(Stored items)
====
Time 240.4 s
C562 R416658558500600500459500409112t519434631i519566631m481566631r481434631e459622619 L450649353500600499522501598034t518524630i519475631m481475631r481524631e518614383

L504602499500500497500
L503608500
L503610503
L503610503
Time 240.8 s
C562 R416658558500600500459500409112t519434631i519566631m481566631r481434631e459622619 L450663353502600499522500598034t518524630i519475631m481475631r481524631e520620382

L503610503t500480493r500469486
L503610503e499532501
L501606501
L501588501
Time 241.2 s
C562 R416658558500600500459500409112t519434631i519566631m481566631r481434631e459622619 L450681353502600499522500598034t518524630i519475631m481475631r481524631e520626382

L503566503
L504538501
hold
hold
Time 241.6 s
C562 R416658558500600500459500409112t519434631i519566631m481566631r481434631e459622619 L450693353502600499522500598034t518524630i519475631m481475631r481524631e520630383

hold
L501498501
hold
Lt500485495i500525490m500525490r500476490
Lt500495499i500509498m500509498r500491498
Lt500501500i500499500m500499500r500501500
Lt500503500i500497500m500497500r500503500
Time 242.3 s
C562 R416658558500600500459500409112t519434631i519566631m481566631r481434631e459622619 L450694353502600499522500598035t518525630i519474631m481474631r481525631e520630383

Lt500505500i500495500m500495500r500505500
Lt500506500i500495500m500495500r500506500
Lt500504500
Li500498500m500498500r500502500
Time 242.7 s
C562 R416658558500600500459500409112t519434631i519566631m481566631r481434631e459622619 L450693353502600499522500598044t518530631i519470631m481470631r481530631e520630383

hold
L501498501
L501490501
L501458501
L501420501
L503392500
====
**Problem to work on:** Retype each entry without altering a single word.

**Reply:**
Time 240.4 s
C562 R416658558500600500459500409112t519434631i519566631m481566631r481434631e459622619 L450649353500600499522501598034t518524630i519475631m481475631r481524631e518614383

L504602499500500497500
L503608500
L503610503
L503610503
Time 240.8 s
C562 R416658558500600500459500409112t519434631i519566631m481566631r481434631e459622619 L450663353502600499522500598034t518524630i519475631m481475631r481524631e520620382

L503610503t500480493r500469486
L503610503e499532501
L501606501
L501588501
Time 241.2 s
C562 R416658558500600500459500409112t519434631i519566631m481566631r481434631e459622619 L450681353502600499522500598034t518524630i519475631m481475631r481524631e520626382

L503566503
L504538501
hold
hold
Time 241.6 s
C562 R416658558500600500459500409112t519434631i519566631m481566631r481434631e459622619 L450693353502600499522500598034t518524630i519475631m481475631r481524631e520630383

hold
L501498501
hold
Lt500485495i500525490m500525490r500476490
Lt500495499i500509498m500509498r500491498
Lt500501500i500499500m500499500r500501500
Lt500503500i500497500m500497500r500503500
Time 242.3 s
C562 R416658558500600500459500409112t519434631i519566631m481566631r481434631e459622619 L450694353502600499522500598035t518525630i519474631m481474631r481525631e520630383

Lt500505500i500495500m500495500r500505500
Lt500506500i500495500m500495500r500506500
Lt500504500
Li500498500m500498500r500502500
Time 242.7 s
C562 R416658558500600500459500409112t519434631i519566631m481566631r481434631e459622619 L450693353502600499522500598044t518530631i519470631m481470631r481530631e520630383

hold
L501498501
L501490501
L501458501
L501420501
L503392500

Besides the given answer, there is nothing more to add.